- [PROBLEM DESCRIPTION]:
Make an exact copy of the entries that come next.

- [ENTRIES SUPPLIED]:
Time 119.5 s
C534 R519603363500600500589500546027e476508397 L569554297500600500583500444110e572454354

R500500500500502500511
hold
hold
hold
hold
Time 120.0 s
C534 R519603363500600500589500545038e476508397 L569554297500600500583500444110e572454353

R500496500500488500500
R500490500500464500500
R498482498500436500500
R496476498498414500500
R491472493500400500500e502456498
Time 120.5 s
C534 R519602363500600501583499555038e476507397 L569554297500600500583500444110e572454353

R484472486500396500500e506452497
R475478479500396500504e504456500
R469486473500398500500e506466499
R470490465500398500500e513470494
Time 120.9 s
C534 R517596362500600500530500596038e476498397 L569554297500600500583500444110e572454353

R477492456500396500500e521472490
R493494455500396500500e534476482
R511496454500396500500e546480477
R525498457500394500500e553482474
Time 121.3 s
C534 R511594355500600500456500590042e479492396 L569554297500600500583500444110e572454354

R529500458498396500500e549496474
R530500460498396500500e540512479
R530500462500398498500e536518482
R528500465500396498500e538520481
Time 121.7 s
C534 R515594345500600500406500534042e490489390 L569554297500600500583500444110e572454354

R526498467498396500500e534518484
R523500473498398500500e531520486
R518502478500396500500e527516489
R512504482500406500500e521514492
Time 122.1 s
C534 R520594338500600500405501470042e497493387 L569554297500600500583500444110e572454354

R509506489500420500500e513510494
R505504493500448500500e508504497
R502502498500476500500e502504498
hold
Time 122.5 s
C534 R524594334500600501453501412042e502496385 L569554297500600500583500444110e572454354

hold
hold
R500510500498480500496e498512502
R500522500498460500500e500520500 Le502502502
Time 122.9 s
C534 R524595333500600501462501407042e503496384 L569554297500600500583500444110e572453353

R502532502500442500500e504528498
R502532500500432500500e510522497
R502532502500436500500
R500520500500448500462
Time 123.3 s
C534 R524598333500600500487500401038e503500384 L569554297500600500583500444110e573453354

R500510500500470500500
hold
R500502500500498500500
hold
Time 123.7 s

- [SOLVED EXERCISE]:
Time 119.5 s
C534 R519603363500600500589500546027e476508397 L569554297500600500583500444110e572454354

R500500500500502500511
hold
hold
hold
hold
Time 120.0 s
C534 R519603363500600500589500545038e476508397 L569554297500600500583500444110e572454353

R500496500500488500500
R500490500500464500500
R498482498500436500500
R496476498498414500500
R491472493500400500500e502456498
Time 120.5 s
C534 R519602363500600501583499555038e476507397 L569554297500600500583500444110e572454353

R484472486500396500500e506452497
R475478479500396500504e504456500
R469486473500398500500e506466499
R470490465500398500500e513470494
Time 120.9 s
C534 R517596362500600500530500596038e476498397 L569554297500600500583500444110e572454353

R477492456500396500500e521472490
R493494455500396500500e534476482
R511496454500396500500e546480477
R525498457500394500500e553482474
Time 121.3 s
C534 R511594355500600500456500590042e479492396 L569554297500600500583500444110e572454354

R529500458498396500500e549496474
R530500460498396500500e540512479
R530500462500398498500e536518482
R528500465500396498500e538520481
Time 121.7 s
C534 R515594345500600500406500534042e490489390 L569554297500600500583500444110e572454354

R526498467498396500500e534518484
R523500473498398500500e531520486
R518502478500396500500e527516489
R512504482500406500500e521514492
Time 122.1 s
C534 R520594338500600500405501470042e497493387 L569554297500600500583500444110e572454354

R509506489500420500500e513510494
R505504493500448500500e508504497
R502502498500476500500e502504498
hold
Time 122.5 s
C534 R524594334500600501453501412042e502496385 L569554297500600500583500444110e572454354

hold
hold
R500510500498480500496e498512502
R500522500498460500500e500520500 Le502502502
Time 122.9 s
C534 R524595333500600501462501407042e503496384 L569554297500600500583500444110e572453353

R502532502500442500500e504528498
R502532500500432500500e510522497
R502532502500436500500
R500520500500448500462
Time 123.3 s
C534 R524598333500600500487500401038e503500384 L569554297500600500583500444110e573453354

R500510500500470500500
hold
R500502500500498500500
hold
Time 123.7 s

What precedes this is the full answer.